Cas walks up to the kitten and then bends down, sitting on his heels with his weight on the balls of his feet. “Are you the Nemean lion?” he asks, the expression on his face resolute and completely devoid of humor. Dean tries not to comment on how ridiculous talking to a cat is. The kitten meows sweetly, toddling up to Cas and rubbing its big head against one of his hands. Cas scratches the back of its neck and the kitten starts wriggling, moving closer to Cas until it bumps into his knee. He scratches harder, moving down its back. The kitten stands to its back legs and paws at him. “Oh.”

“What is it?” Dean asks, squatting down beside him. The kitten looks at him and hisses.

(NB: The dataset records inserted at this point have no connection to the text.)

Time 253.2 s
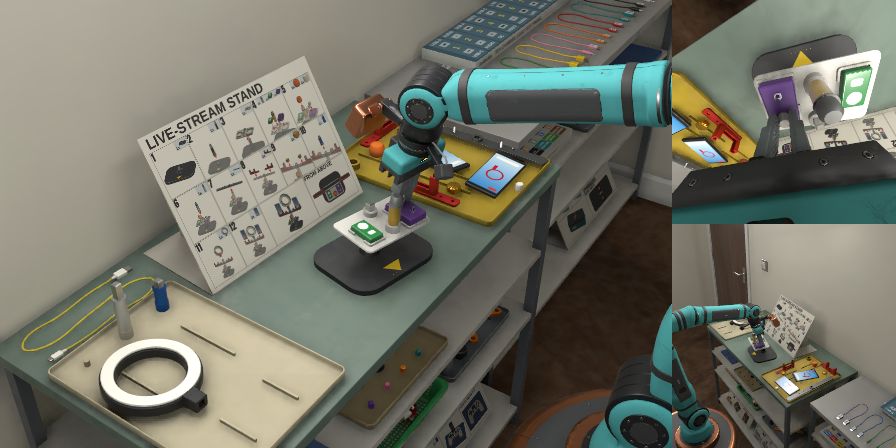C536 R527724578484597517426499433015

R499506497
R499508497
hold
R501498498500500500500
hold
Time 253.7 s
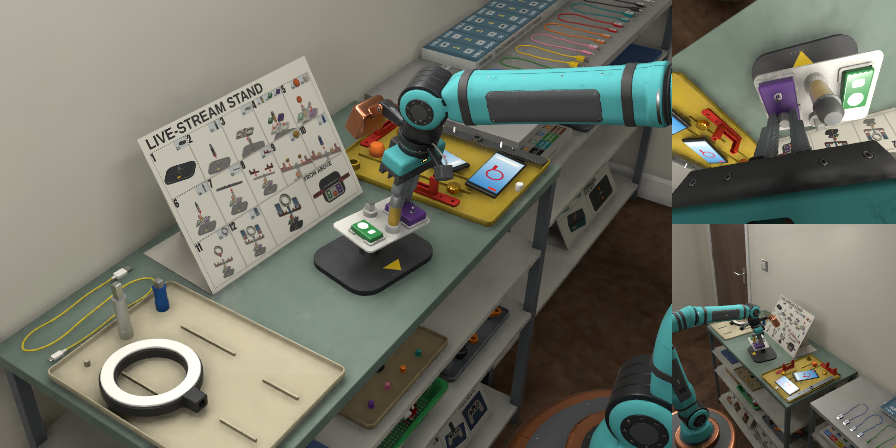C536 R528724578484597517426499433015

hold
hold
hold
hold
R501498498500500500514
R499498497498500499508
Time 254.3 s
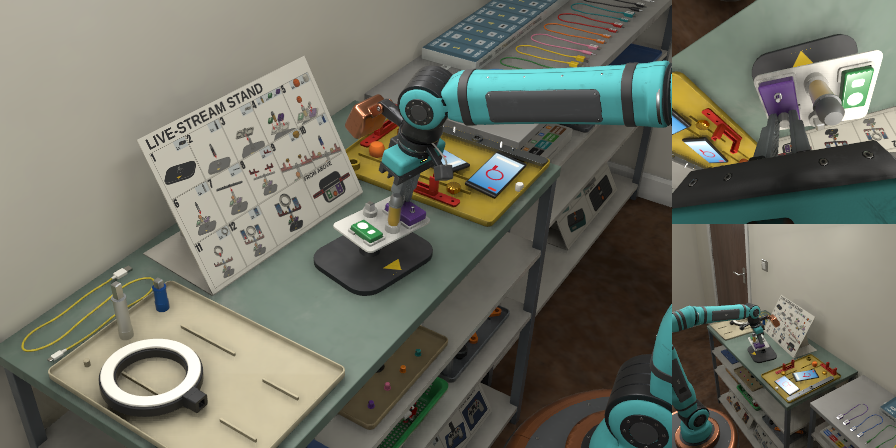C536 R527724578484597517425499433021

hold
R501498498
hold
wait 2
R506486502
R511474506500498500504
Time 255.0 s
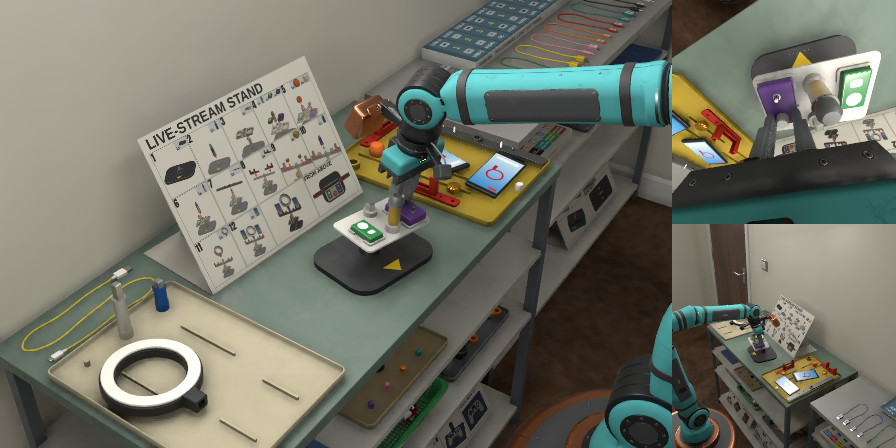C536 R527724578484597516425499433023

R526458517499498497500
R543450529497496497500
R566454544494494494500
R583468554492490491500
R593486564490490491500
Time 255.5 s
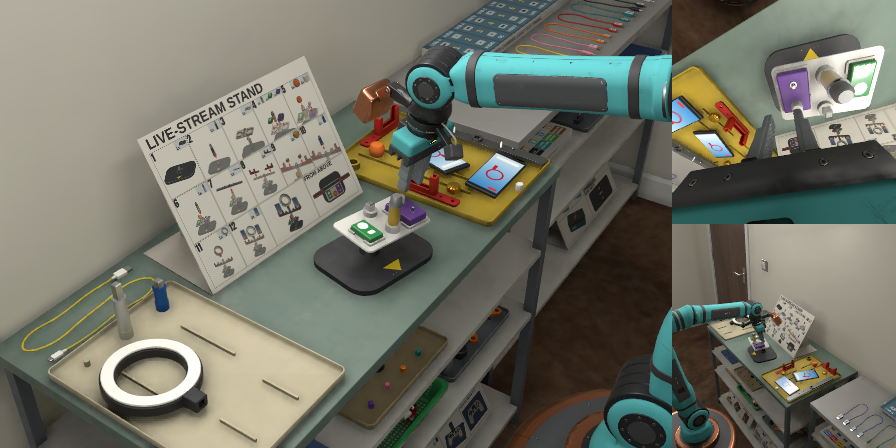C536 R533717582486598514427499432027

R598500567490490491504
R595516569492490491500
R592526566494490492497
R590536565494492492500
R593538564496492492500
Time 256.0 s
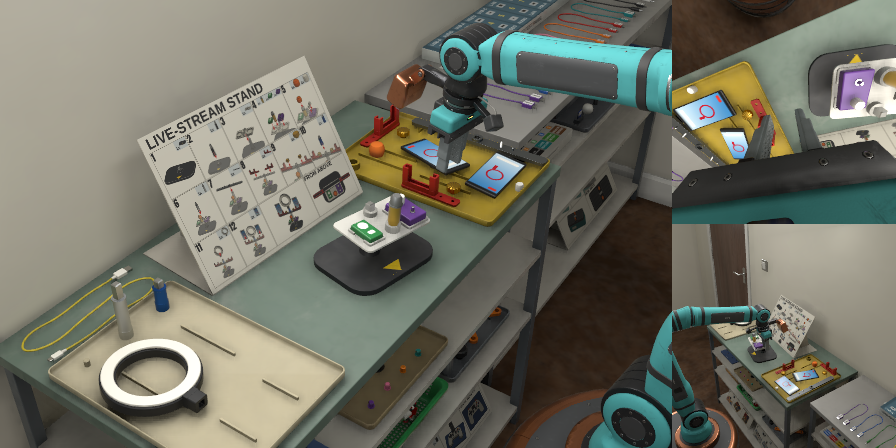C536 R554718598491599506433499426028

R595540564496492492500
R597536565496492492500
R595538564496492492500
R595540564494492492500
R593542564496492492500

Cas unclips the kitten's collar. The little monster scampers away and Cas stands up, examining the collar's small silver bell.

Dean laughs. “You know what they say,” he jokes, listening to the bell's tinkle. “Every time a bell rings...”

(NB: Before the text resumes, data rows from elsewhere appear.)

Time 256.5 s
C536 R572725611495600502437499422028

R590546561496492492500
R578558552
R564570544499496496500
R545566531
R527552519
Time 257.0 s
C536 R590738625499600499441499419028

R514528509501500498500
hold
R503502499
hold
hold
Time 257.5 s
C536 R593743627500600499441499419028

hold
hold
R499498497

The bell disintegrates in Cas's hand, leaving behind a small white feather. He glares at Dean. “I already have my wings,” he says. He opens his mouth wide and the feather floats up in a golden cloud. His lips glow in the haze, and the feather disappears on the tip of his tongue.

Sam scoops the kitten up, rubbing its ears. Bobby scowls. “I’m not letting you keep it,” he says, sending Sam a sharp glare. The kitten starts purring, almost in response, and Sam’s entire face lights up.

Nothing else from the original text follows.